La réélection du candidat démocrate à la Maison Blanche pour un nouveau mandat de 4 ans constitue pour le Président Obama une très belle victoire personnelle, remportée malgré la crise économique mondiale qui a durement frappé les Etats-Unis, avec un taux de chômage de plus de 7 % ; et en face, un candidat républicain qui s’est révélé, au fil de la campagne électorale, un adversaire plus coriace que l’on avait anticipé. Ils sont très nombreux ceux qui, comme moi, ont accueilli cette victoire avec un espoir renouvelé.
Les Etats-Unis n’est pas un pays comme les autres. C’est une superpuissance – la seule pour l’instant – dont le Président détient des pouvoirs étendus et souvent déterminants non seulement sur la vie des habitants des différents Etats qui le constituent mais aussi et surtout sur celle de nombreux peuples à travers le monde. L’élection du Président Obama en 2008 avait suscité plein d’espoir et des attentes qu’il avait lui-même créées, après son magistral discours au Caire, en Egypte, notamment parmi les peuples opprimés et ceux victimes de la guerre et de l’injustice. Je pense en particulier aux peuples palestiniens, irakiens et afghans, et plus près de nous aux Chagossiens ; son impuissance à faire enclencher le processus de paix entre Israéliens et Palestiniens pour aboutir enfin à la création d’un état palestinien, son désengagement de l’Irak tout en laissant le pays déchiré par les conflits sectaires provoqués par la politique adoptée par son prédécesseur Georges W. Bush, son incapacité de démêler l’imbroglio afghan…

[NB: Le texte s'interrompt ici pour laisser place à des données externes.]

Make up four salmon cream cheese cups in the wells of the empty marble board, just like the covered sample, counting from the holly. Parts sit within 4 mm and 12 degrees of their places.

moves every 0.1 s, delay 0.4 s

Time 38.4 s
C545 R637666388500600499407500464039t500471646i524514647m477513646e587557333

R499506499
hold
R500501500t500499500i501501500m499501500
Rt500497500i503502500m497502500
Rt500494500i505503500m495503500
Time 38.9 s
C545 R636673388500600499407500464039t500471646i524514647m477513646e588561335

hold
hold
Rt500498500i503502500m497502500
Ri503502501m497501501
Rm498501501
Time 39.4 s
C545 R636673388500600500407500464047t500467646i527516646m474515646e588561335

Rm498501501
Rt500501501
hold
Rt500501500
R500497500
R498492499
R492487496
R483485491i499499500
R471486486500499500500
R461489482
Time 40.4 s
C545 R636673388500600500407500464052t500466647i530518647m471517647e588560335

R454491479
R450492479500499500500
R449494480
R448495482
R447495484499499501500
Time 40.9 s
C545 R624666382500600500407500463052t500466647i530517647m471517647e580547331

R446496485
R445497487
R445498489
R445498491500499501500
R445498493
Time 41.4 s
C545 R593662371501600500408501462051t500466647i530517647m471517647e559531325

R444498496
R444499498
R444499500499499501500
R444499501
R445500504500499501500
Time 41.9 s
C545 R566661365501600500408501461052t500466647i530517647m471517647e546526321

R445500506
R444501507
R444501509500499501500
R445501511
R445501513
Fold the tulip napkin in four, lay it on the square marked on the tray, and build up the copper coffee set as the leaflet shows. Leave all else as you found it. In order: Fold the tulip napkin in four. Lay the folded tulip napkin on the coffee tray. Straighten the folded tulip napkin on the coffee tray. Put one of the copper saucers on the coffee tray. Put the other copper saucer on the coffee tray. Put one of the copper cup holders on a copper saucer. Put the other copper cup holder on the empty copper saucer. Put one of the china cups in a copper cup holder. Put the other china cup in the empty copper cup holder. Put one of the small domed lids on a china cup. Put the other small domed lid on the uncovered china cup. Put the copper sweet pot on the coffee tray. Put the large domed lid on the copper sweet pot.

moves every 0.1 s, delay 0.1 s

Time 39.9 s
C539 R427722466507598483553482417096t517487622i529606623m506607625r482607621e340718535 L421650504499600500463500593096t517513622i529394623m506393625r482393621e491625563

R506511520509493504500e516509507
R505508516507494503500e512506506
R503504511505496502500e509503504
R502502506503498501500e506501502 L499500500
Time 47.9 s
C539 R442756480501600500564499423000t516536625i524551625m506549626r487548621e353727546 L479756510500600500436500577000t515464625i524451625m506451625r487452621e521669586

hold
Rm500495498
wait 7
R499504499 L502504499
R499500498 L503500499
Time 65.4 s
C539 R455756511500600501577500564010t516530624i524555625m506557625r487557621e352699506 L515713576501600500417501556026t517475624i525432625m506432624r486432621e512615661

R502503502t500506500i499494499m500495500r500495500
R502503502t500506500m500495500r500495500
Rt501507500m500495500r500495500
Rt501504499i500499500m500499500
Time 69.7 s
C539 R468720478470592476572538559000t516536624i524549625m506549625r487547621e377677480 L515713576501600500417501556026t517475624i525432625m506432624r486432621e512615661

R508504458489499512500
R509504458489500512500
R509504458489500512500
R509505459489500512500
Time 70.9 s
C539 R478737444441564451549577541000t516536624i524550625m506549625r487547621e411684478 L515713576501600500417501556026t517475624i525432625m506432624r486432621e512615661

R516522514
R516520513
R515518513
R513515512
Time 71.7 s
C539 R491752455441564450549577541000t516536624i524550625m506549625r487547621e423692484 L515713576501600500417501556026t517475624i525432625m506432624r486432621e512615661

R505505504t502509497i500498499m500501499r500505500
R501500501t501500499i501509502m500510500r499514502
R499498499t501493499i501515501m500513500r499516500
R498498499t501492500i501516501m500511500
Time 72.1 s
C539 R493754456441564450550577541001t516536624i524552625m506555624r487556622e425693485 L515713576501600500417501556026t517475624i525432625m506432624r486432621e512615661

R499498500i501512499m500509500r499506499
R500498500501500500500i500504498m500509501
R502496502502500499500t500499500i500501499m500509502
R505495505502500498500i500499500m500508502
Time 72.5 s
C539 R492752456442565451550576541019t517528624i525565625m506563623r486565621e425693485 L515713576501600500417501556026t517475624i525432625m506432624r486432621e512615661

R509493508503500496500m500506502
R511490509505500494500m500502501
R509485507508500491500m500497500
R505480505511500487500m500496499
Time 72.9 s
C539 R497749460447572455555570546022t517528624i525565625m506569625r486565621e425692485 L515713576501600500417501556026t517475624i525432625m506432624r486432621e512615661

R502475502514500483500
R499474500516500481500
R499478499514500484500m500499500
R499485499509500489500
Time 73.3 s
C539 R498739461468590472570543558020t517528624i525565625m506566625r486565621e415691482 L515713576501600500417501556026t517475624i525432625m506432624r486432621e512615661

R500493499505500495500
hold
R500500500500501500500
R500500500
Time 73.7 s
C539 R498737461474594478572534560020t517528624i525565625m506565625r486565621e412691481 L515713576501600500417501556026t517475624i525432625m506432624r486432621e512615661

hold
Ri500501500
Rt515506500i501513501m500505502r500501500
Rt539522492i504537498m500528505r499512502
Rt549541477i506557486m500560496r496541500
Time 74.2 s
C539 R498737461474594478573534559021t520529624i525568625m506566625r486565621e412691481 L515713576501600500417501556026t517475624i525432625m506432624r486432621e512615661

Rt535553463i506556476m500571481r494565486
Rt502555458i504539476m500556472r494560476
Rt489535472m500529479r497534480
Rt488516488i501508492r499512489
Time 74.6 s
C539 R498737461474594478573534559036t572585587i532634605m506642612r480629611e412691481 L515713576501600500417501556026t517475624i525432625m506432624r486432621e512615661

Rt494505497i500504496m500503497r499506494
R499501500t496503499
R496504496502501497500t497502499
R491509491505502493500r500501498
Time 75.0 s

Ce deuxième mandat devrait donner au Président Obama plus de latitude et plus de liberté avec moins de contraintes pour  lui permettre de s’engager davantage aux côtés des peuples opprimés dans le monde, en Afrique, au Moyen Orient et ailleurs et travailler plus activement pour mettre fin aux conflits et à la guerre dans le monde. D’où l’espoir que sa réélection fait naître à nouveau.